On August 25, 2012, about 2145 Pacific daylight time, a Piper PA-32-301T Saratoga, N558ET, impacted trees shortly after departing from Lake Tahoe Airport, South Lake Tahoe, California. The right-seated pilot was operating the airplane under the provisions of 14 Code of Federal Regulations Part 91. The five occupants, which included the right and left-seated private pilots, were fatally injured; the airplane sustained substantial damage. The personal cross-country flight was originating from Lake Tahoe Airport, with a planned destination of Fresno, California. Nighttime visual meteorological conditions prevailed, and no flight plan had been filed.
The occupants departed Fresno earlier that day and landed at Lake Tahoe Airport. After touchdown, a pilot was in communication with two fixed base operator (FBO) attendants and received directions of where to taxi the airplane. While taxiing to the ramp, the airplane’s engine shutdown and it took numerous attempts for the pilots to restart it. Upon parking, the pilots reported to the attendants that the airplane’s fuel/air mixture was difficult to establish at such a high density altitude and that if you operate the engine too lean its temperature will exceed normal operation parameters.

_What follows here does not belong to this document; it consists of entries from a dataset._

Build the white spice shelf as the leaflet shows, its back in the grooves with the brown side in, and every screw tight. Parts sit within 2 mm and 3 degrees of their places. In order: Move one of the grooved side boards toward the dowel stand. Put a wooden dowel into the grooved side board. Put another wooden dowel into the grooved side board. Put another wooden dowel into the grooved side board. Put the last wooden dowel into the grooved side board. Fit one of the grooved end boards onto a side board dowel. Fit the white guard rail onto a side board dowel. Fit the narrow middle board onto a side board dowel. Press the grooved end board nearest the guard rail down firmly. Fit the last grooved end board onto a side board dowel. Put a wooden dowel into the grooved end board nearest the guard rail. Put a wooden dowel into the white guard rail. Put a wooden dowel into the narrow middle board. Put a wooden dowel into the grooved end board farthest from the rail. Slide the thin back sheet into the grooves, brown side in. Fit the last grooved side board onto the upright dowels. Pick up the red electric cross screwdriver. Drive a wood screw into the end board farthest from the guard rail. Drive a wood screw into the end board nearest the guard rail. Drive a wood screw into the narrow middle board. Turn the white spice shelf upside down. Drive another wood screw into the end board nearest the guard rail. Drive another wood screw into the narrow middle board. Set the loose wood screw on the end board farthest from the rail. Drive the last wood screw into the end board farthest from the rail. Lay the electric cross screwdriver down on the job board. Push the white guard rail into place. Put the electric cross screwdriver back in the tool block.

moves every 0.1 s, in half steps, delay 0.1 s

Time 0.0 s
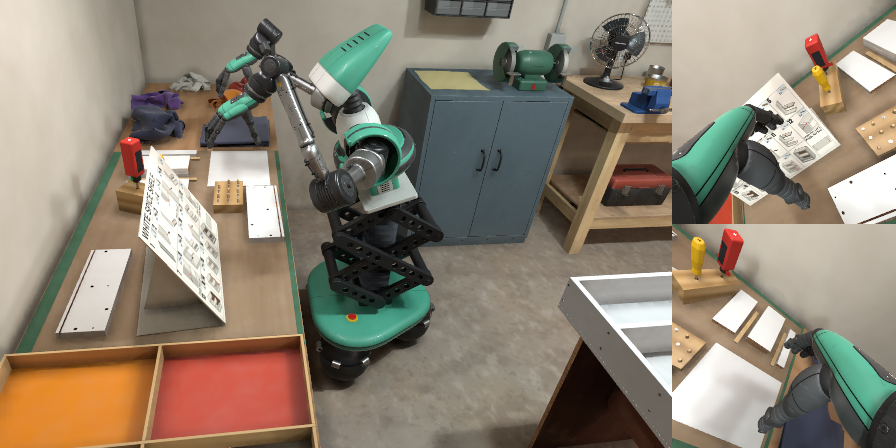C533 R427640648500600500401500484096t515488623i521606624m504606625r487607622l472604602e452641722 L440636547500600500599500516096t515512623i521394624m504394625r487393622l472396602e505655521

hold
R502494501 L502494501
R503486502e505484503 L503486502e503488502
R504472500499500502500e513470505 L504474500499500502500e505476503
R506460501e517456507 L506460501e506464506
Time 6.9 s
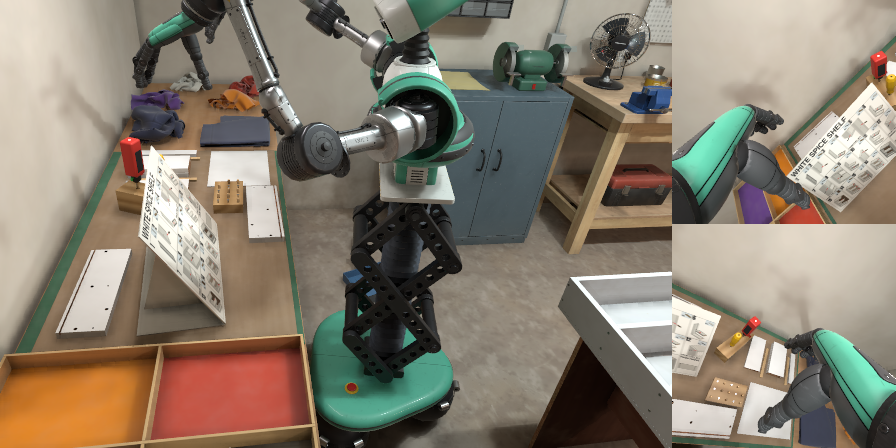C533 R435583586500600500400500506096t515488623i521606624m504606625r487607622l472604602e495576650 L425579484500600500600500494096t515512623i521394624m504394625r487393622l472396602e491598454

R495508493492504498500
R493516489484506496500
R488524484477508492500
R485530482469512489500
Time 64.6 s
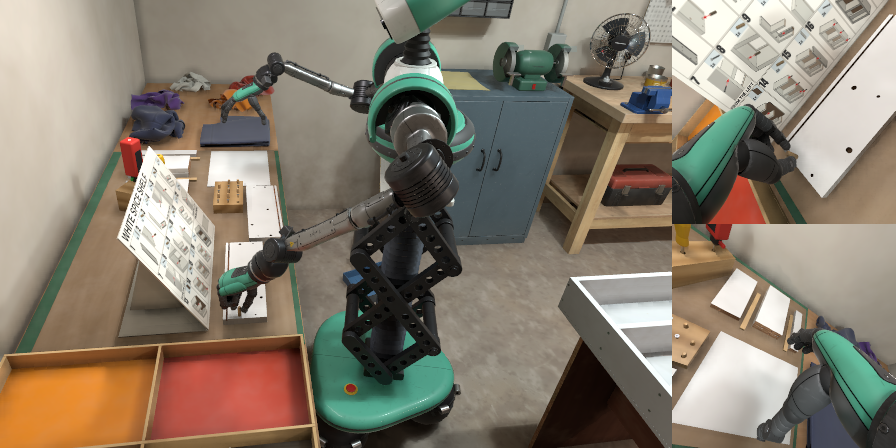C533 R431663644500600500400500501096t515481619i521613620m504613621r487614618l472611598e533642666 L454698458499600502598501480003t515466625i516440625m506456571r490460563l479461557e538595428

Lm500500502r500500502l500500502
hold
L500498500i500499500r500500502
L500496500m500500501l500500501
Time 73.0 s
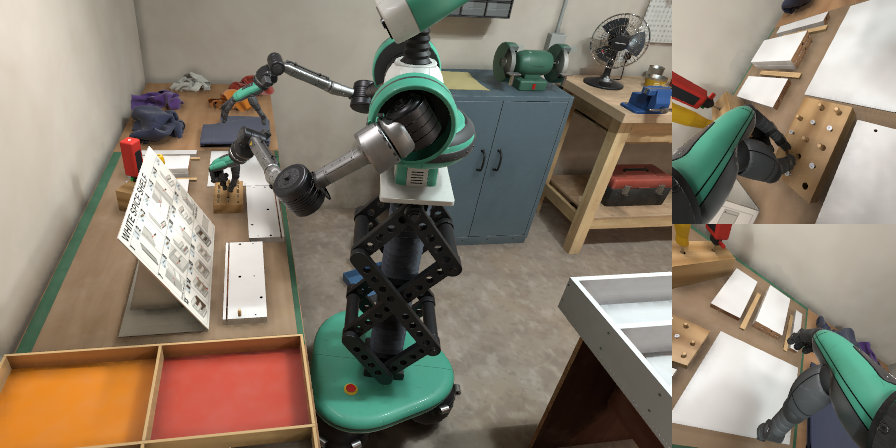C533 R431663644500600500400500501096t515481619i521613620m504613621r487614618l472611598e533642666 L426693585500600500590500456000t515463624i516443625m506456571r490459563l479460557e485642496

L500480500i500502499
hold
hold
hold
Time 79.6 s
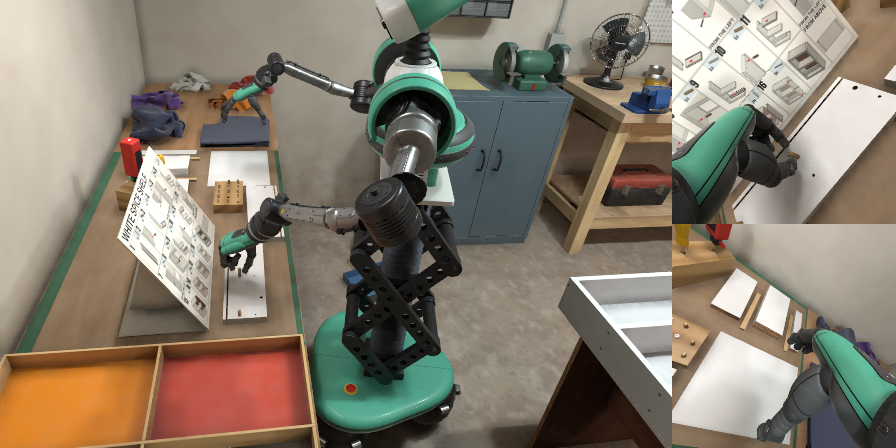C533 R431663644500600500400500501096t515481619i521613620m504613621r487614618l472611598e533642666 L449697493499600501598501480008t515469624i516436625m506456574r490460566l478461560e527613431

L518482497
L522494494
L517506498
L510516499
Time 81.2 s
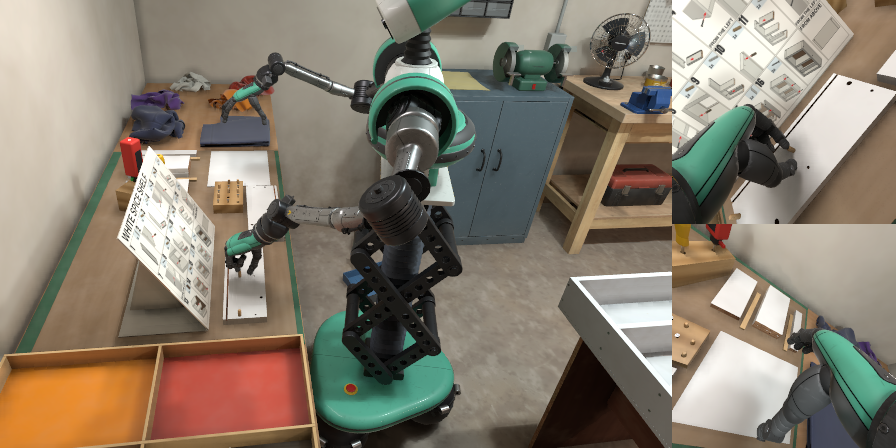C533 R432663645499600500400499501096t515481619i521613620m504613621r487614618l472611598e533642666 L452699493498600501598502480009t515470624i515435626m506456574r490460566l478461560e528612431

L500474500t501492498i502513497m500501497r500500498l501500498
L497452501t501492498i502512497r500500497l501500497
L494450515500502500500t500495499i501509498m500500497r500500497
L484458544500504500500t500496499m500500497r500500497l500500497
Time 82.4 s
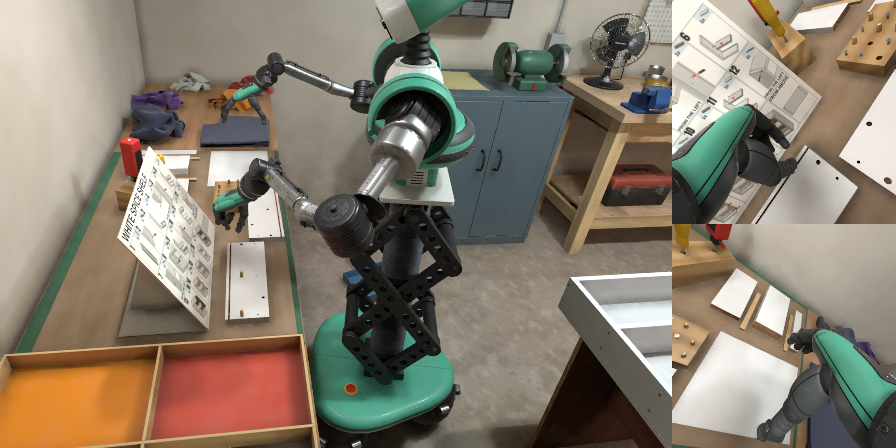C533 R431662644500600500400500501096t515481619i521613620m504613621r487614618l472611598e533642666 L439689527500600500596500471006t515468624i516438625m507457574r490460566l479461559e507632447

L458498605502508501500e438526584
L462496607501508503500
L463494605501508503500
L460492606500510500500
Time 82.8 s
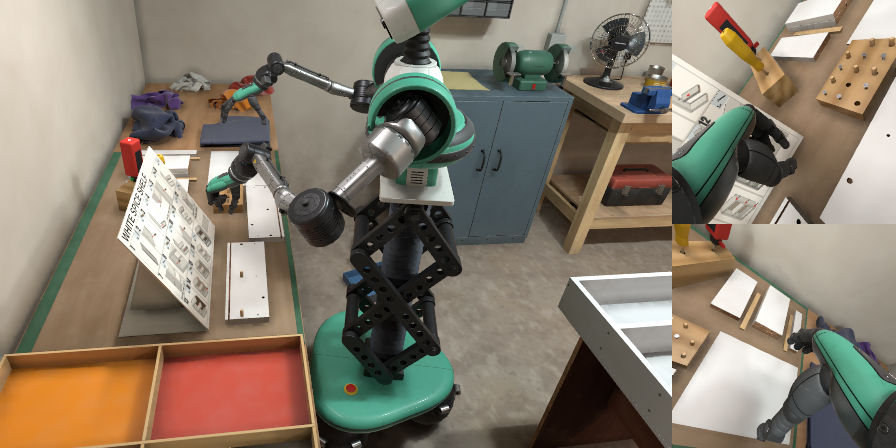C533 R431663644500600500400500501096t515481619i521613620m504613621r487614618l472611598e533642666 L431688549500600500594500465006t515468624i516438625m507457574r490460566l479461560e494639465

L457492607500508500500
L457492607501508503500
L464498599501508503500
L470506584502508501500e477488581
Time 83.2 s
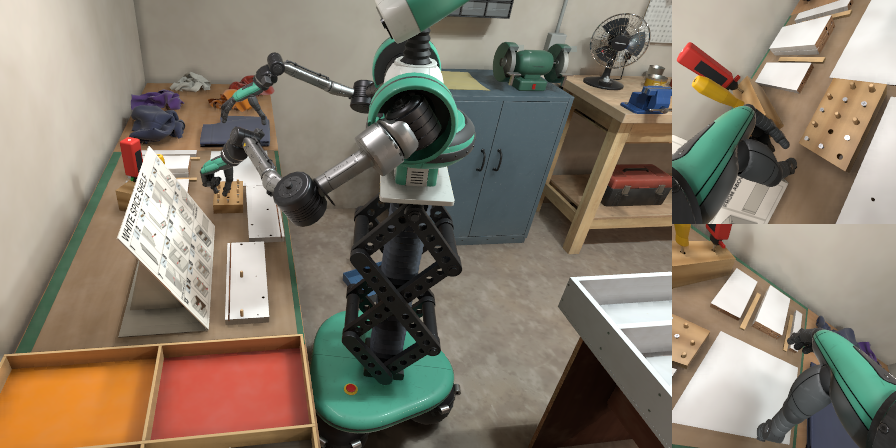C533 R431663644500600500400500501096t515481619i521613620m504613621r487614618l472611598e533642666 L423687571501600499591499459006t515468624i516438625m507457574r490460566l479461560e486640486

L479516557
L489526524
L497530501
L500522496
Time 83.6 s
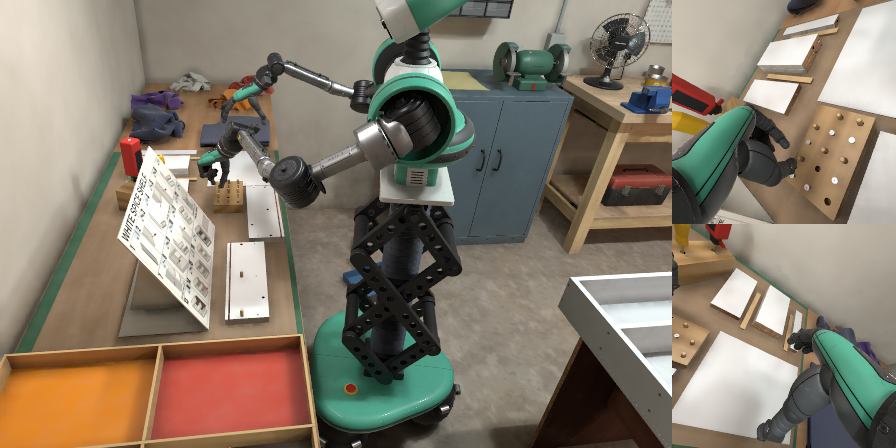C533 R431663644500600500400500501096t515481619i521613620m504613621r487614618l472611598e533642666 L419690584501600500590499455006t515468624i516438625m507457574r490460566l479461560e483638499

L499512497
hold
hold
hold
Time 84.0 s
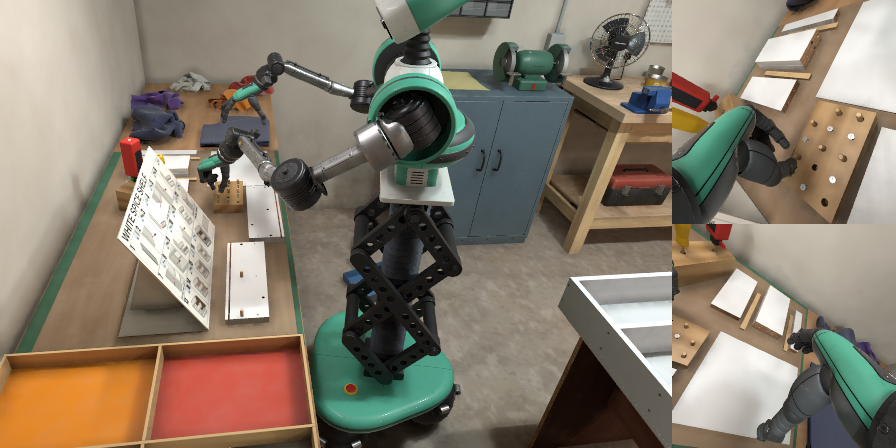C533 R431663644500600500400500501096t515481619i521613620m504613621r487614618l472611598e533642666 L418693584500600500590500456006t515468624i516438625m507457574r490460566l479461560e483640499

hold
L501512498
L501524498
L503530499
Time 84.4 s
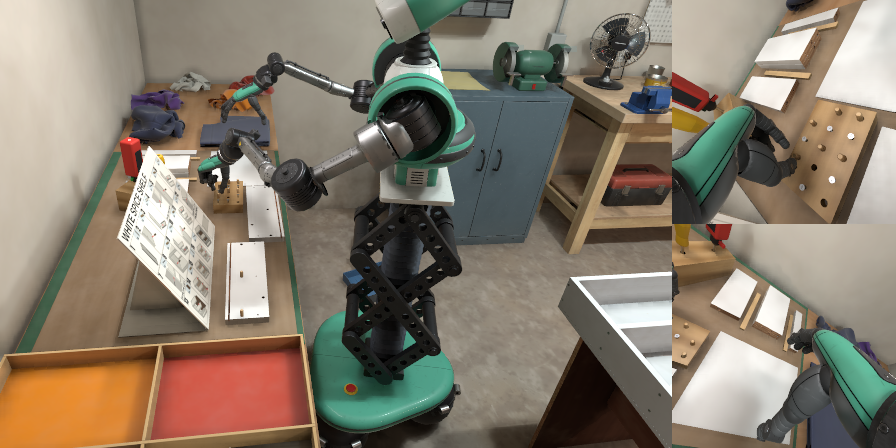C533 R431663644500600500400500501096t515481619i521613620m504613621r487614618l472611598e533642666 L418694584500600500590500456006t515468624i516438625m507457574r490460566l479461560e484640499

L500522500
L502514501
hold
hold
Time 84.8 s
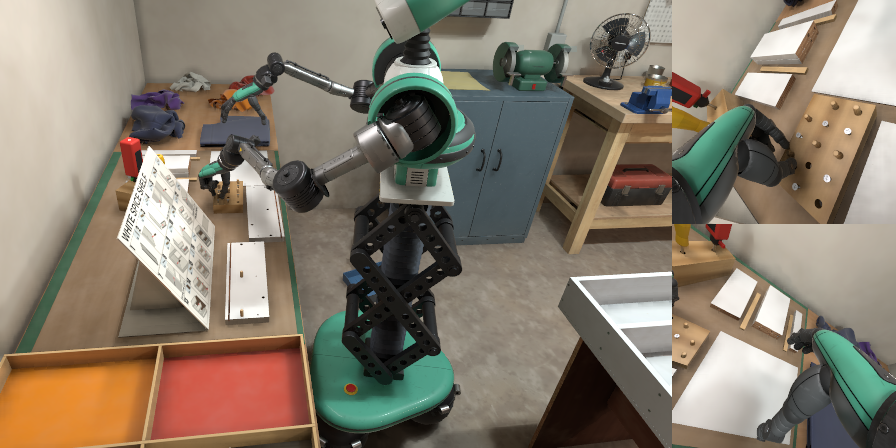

Following dinner, the occupants retuned to the airport with the intention of flying back to Fresno, where the airplane was based. One of pilots made a radio transmission on the Common Traffic Advisory Frequency (UNICOM) stating that they were departing runway 36 and making a “straight out over the lake departure and then a crosswind departure to the left.”
A review of the recorded security camera footage at the airport revealed that the airplane could be seen in the nighttime conditions by a blinking light. The airplane appeared to depart from runway 36 and near the end of the runway began an ascent. The light appeared to level off and then a flash of light occurs in the area of the accident site.
Numerous witnesses reported hearing the airplane depart and noticed that the engine noise sounded labored, as if it was not producing full power. The airplane impacted trees located about 0.43 nautical miles (nm) north of the departure end of runway 36 and came to rest about 300 feet further north.